Falling purchasing power: Prices in the EU are rising faster than wages

Falling purchasing power: Prices in the EU are rising faster than wages

Despite some noticeable wage increases, most workers in Europe have less money in their pockets in real terms because prices are rising even faster.

Real wages for employees in the EU continued to fall in 2023. Despite stronger wage increases and falling inflation, purchasing power fell by an average of 0.6 percent, according to the current wage report of the Economic and Social Science Institute (WSI) of the Hans Böckler Foundation, which is close to the trade unions. Real wages also fell by 0.3 percent in Germany. This is due to price increases that could not be offset by the wage increases.

Compared to 2022, however, the loss of purchasing power has slowed down significantly, the WSI continues. Due to the high inflation rates at the time, wages in the EU had fallen by 4.2 percent in real terms, and in Germany by as much as 4.4 percent. For the current year, real wages are again expected to increase in almost all EU countries. However, this will not compensate for the declines of recent years, according to the WSI experts. Adjusted for prices, collective wages in Germany are now 0.8 percent below the 2015 level.

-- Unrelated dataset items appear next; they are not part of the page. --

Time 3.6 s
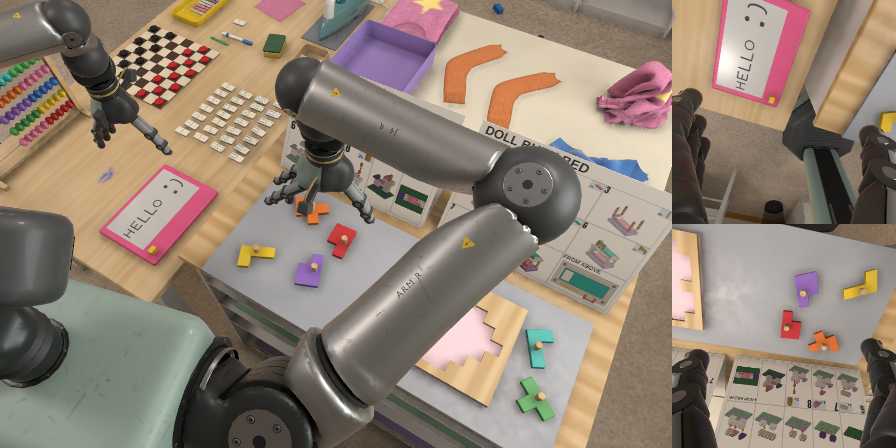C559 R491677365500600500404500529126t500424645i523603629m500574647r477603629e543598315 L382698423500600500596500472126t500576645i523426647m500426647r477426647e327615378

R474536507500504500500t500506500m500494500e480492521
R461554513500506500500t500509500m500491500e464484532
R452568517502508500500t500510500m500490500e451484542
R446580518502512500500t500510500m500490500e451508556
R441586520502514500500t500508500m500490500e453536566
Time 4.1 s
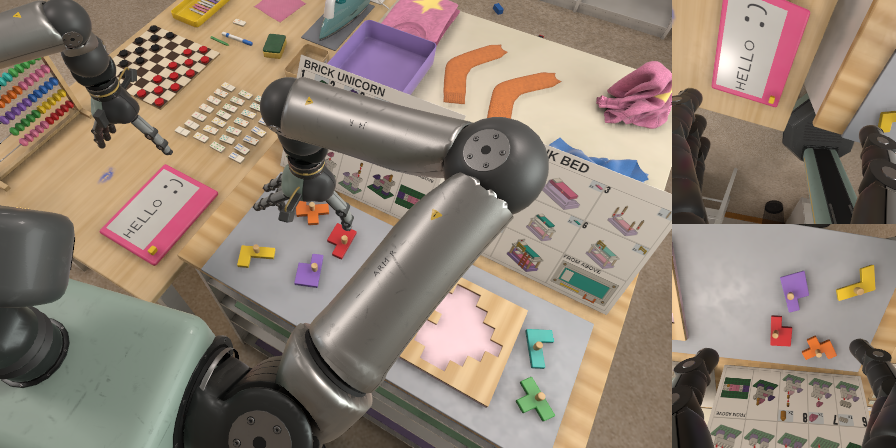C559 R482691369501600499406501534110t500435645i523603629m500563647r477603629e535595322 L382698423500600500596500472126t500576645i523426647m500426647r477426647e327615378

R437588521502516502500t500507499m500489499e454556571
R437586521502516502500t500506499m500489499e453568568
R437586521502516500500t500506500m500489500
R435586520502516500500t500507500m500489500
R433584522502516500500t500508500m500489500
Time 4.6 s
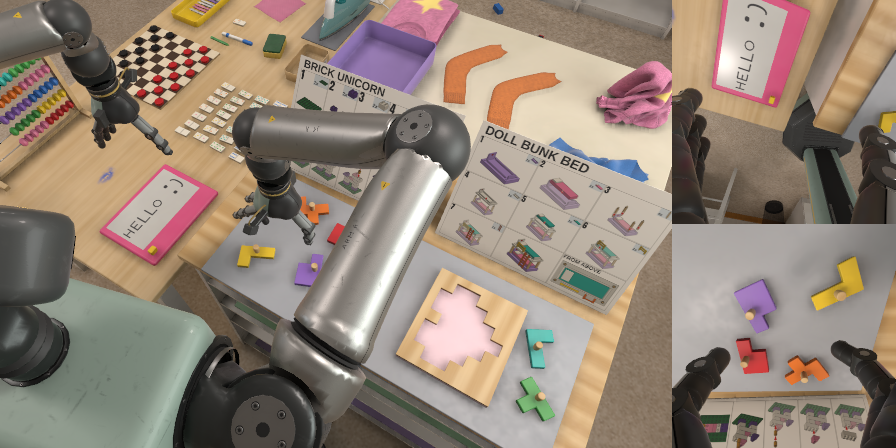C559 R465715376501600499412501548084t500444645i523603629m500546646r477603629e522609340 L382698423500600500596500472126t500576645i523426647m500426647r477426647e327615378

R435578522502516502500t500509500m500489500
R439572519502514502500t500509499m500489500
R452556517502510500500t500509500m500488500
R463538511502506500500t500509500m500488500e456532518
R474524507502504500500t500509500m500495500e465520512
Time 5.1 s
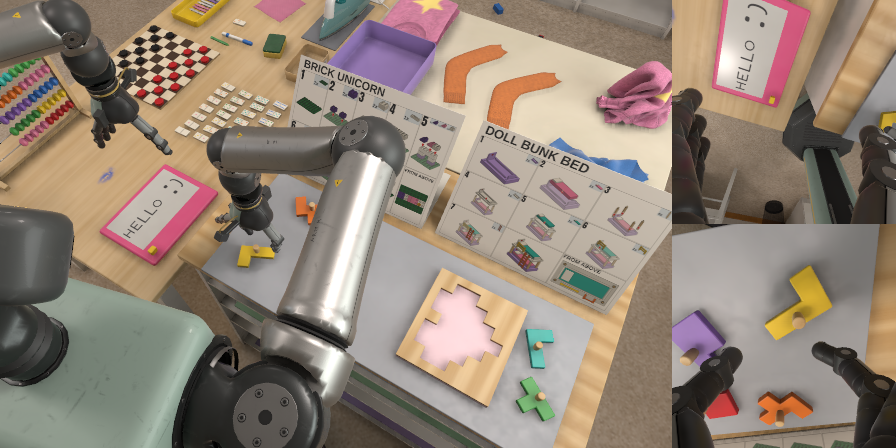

Czechs with the biggest decline

Overall, real wages fell in 12 of the 27 EU countries in 2023. There were particularly significant losses in purchasing power in the Czech Republic (minus 4.4 percent), Malta (minus 3.8 percent) and Italy (3.3 percent). However, real wages also increased in several EU countries, most strongly in low-wage Romania (plus 7.7 percent) and Belgium (5.3 percent), where wages automatically rise with inflation by law.

From the perspective of employees, the crisis has not yet been overcome, judged WSI researchers Thilo Janssen and Malte Lübke. “They have borne the majority of the real income losses associated with the energy price shock following the Russian attack on Ukraine.” There is “still a need to catch up” in terms of wage development. After all, consumer prices have been rising permanently, they are just not rising as quickly as the wave of inflation has ended.